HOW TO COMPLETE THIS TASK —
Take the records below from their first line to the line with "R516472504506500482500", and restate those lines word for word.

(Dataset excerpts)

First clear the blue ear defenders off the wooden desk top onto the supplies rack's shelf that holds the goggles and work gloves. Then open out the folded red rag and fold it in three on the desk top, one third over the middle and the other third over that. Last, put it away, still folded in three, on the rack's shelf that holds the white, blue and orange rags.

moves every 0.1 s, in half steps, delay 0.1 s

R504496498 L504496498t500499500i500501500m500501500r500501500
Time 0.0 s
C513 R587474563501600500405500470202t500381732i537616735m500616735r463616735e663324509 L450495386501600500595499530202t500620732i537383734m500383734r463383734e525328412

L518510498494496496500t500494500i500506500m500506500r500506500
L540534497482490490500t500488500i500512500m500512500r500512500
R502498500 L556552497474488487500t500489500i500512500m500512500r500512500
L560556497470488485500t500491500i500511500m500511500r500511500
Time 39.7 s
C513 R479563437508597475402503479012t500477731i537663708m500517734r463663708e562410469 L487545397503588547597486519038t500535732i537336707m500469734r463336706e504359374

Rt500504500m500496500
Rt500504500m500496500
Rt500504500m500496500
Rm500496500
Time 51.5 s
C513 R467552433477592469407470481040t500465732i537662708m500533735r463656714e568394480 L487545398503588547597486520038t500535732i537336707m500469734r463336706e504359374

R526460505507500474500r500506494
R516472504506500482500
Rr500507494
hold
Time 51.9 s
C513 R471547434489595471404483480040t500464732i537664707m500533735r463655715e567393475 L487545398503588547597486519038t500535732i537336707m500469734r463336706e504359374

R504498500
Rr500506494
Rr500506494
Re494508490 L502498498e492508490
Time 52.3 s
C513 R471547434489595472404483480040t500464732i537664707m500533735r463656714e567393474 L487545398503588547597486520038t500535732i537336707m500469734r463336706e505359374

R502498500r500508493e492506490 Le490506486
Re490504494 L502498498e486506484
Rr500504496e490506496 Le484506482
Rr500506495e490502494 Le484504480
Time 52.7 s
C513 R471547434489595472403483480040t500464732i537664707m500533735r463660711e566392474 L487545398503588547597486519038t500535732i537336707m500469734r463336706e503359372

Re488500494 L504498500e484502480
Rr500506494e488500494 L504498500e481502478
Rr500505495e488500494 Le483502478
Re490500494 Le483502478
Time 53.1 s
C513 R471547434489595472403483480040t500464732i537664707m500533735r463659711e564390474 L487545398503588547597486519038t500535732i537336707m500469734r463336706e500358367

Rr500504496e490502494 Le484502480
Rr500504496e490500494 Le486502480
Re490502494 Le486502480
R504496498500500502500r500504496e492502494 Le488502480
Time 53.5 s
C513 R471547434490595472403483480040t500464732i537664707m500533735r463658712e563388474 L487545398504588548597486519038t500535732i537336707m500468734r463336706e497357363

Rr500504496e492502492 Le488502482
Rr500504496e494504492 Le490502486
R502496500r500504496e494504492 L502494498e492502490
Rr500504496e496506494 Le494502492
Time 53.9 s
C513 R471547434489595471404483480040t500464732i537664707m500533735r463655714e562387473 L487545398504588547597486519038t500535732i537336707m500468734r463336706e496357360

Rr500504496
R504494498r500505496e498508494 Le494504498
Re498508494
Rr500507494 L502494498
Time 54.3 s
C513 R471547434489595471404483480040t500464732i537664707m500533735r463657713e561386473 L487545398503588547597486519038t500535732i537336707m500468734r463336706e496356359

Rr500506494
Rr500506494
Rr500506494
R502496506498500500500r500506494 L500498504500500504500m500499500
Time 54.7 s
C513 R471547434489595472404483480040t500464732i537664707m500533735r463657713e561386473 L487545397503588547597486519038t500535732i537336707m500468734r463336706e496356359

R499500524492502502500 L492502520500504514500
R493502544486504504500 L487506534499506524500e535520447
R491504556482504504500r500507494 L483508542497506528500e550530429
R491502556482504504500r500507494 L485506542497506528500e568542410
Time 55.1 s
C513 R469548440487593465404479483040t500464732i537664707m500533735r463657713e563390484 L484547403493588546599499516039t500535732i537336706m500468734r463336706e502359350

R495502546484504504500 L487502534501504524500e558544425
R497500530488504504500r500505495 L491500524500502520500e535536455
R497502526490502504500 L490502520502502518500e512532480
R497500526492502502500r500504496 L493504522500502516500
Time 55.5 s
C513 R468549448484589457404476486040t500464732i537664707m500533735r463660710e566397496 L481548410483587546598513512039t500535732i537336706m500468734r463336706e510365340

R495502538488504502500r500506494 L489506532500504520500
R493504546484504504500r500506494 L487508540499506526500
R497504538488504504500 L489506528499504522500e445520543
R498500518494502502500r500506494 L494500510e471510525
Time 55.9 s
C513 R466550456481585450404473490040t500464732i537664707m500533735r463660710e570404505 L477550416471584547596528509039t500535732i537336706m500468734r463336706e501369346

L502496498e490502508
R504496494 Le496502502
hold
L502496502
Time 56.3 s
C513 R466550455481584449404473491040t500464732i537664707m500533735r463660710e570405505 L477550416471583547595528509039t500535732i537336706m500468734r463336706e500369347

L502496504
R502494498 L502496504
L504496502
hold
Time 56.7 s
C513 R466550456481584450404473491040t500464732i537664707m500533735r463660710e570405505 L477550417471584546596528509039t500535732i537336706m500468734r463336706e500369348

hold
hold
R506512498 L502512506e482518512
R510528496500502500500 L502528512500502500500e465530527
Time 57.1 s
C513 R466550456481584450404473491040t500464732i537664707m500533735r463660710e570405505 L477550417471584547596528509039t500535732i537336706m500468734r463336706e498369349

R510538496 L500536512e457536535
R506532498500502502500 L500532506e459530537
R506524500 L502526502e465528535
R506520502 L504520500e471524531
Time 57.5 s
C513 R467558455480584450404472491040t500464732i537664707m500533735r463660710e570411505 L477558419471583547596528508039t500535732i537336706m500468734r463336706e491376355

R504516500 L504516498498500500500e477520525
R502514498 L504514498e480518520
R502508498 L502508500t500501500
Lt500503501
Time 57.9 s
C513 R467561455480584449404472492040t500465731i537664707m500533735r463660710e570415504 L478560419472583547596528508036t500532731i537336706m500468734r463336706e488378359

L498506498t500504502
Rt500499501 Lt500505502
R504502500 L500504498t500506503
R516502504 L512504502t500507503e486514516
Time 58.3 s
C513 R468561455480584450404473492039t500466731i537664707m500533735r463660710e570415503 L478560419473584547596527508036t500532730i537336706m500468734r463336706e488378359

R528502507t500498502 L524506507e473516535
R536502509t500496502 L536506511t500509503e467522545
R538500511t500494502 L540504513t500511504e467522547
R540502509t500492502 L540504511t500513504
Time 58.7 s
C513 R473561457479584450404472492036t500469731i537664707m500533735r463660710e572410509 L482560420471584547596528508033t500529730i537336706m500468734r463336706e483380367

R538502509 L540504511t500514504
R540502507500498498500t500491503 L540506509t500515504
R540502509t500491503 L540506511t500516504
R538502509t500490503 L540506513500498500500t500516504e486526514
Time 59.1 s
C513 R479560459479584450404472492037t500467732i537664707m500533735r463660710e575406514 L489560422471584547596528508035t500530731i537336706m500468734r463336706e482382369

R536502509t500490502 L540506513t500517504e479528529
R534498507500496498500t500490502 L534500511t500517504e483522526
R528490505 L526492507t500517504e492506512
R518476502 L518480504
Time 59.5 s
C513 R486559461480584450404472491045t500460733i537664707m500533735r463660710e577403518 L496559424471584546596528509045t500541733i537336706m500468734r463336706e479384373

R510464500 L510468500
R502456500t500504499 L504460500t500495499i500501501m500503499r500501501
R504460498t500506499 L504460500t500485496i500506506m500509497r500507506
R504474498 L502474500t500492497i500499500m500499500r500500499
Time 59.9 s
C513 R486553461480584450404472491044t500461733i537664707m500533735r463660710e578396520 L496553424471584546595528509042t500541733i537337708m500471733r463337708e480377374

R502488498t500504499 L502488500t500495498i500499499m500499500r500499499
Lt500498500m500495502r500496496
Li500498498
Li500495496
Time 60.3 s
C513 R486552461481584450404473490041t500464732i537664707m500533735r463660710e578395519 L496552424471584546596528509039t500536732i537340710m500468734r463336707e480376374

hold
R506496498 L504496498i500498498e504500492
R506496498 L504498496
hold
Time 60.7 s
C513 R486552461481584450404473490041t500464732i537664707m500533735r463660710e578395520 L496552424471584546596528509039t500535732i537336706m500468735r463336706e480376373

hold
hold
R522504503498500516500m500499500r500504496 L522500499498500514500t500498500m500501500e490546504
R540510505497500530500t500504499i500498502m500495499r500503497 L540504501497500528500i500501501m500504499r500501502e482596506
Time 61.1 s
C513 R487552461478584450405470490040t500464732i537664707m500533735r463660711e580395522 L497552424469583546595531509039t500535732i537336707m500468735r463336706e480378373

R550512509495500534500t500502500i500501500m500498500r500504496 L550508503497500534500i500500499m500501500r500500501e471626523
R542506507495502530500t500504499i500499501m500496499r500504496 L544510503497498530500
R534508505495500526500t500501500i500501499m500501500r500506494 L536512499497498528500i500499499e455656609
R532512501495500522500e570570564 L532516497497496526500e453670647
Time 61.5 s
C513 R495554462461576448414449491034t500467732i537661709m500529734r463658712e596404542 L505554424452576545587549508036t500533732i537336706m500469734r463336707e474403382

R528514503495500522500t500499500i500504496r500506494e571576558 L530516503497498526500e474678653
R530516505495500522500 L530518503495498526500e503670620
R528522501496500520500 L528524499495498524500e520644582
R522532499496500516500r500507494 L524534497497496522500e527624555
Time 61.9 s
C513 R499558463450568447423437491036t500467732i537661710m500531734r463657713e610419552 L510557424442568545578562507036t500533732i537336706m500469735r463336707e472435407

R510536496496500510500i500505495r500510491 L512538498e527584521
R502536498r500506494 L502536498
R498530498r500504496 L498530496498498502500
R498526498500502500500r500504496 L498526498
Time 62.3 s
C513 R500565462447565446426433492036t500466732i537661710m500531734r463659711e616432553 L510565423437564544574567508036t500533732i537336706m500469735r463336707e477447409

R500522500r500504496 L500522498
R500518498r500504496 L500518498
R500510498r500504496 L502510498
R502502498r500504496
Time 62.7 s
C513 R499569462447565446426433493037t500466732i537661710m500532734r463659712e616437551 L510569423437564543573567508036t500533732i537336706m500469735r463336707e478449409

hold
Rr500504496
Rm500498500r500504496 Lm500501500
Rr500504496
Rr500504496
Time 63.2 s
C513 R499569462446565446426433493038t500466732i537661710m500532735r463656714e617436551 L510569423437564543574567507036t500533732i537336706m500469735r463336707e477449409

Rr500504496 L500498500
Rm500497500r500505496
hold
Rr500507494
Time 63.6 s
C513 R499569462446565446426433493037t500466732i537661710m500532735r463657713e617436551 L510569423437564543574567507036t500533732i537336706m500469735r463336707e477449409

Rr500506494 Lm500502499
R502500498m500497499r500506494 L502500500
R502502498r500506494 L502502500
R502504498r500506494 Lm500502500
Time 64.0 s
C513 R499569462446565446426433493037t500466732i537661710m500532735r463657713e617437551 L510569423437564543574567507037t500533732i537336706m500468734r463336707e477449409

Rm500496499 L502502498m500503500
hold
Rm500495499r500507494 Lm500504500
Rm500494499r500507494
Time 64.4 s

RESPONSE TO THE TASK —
First clear the blue ear defenders off the wooden desk top onto the supplies rack's shelf that holds the goggles and work gloves. Then open out the folded red rag and fold it in three on the desk top, one third over the middle and the other third over that. Last, put it away, still folded in three, on the rack's shelf that holds the white, blue and orange rags.

moves every 0.1 s, in half steps, delay 0.1 s

R504496498 L504496498t500499500i500501500m500501500r500501500
Time 0.0 s
C513 R587474563501600500405500470202t500381732i537616735m500616735r463616735e663324509 L450495386501600500595499530202t500620732i537383734m500383734r463383734e525328412

L518510498494496496500t500494500i500506500m500506500r500506500
L540534497482490490500t500488500i500512500m500512500r500512500
R502498500 L556552497474488487500t500489500i500512500m500512500r500512500
L560556497470488485500t500491500i500511500m500511500r500511500
Time 39.7 s
C513 R479563437508597475402503479012t500477731i537663708m500517734r463663708e562410469 L487545397503588547597486519038t500535732i537336707m500469734r463336706e504359374

Rt500504500m500496500
Rt500504500m500496500
Rt500504500m500496500
Rm500496500
Time 51.5 s
C513 R467552433477592469407470481040t500465732i537662708m500533735r463656714e568394480 L487545398503588547597486520038t500535732i537336707m500469734r463336706e504359374

R526460505507500474500r500506494
R516472504506500482500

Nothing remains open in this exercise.